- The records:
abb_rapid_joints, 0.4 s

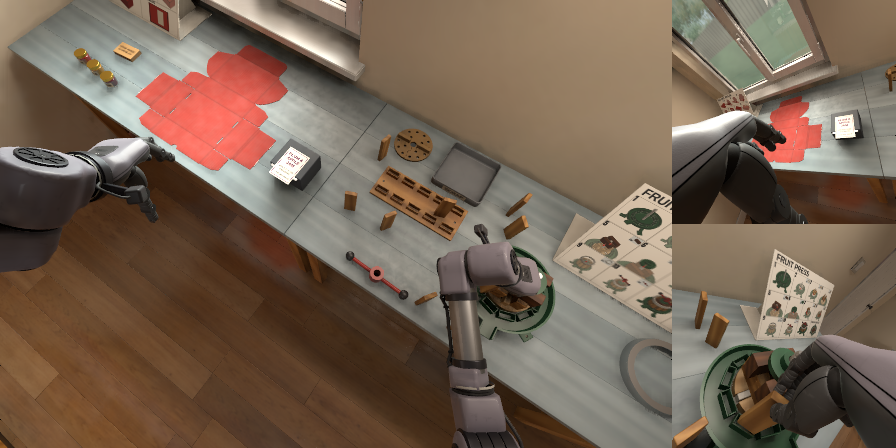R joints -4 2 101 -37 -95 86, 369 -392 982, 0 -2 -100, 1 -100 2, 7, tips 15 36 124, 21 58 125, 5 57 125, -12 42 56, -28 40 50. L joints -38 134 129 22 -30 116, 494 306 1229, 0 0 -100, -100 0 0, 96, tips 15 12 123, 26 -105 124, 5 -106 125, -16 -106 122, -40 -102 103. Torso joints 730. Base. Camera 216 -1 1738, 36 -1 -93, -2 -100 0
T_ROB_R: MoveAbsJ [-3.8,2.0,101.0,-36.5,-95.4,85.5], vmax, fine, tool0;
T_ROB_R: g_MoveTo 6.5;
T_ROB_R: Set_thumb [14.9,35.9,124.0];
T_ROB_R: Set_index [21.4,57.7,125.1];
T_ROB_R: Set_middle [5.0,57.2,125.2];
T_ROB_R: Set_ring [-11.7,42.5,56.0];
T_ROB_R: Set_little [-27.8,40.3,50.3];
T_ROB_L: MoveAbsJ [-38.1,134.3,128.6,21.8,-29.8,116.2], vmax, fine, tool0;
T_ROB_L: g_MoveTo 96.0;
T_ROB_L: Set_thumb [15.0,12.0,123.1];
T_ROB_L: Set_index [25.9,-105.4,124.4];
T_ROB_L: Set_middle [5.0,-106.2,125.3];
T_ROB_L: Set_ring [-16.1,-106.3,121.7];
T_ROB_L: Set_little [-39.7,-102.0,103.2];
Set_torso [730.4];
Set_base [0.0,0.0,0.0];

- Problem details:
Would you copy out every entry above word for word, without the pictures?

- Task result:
abb_rapid_joints, 0.4 s

R joints -4 2 101 -37 -95 86, 369 -392 982, 0 -2 -100, 1 -100 2, 7, tips 15 36 124, 21 58 125, 5 57 125, -12 42 56, -28 40 50. L joints -38 134 129 22 -30 116, 494 306 1229, 0 0 -100, -100 0 0, 96, tips 15 12 123, 26 -105 124, 5 -106 125, -16 -106 122, -40 -102 103. Torso joints 730. Base. Camera 216 -1 1738, 36 -1 -93, -2 -100 0
T_ROB_R: MoveAbsJ [-3.8,2.0,101.0,-36.5,-95.4,85.5], vmax, fine, tool0;
T_ROB_R: g_MoveTo 6.5;
T_ROB_R: Set_thumb [14.9,35.9,124.0];
T_ROB_R: Set_index [21.4,57.7,125.1];
T_ROB_R: Set_middle [5.0,57.2,125.2];
T_ROB_R: Set_ring [-11.7,42.5,56.0];
T_ROB_R: Set_little [-27.8,40.3,50.3];
T_ROB_L: MoveAbsJ [-38.1,134.3,128.6,21.8,-29.8,116.2], vmax, fine, tool0;
T_ROB_L: g_MoveTo 96.0;
T_ROB_L: Set_thumb [15.0,12.0,123.1];
T_ROB_L: Set_index [25.9,-105.4,124.4];
T_ROB_L: Set_middle [5.0,-106.2,125.3];
T_ROB_L: Set_ring [-16.1,-106.3,121.7];
T_ROB_L: Set_little [-39.7,-102.0,103.2];
Set_torso [730.4];
Set_base [0.0,0.0,0.0];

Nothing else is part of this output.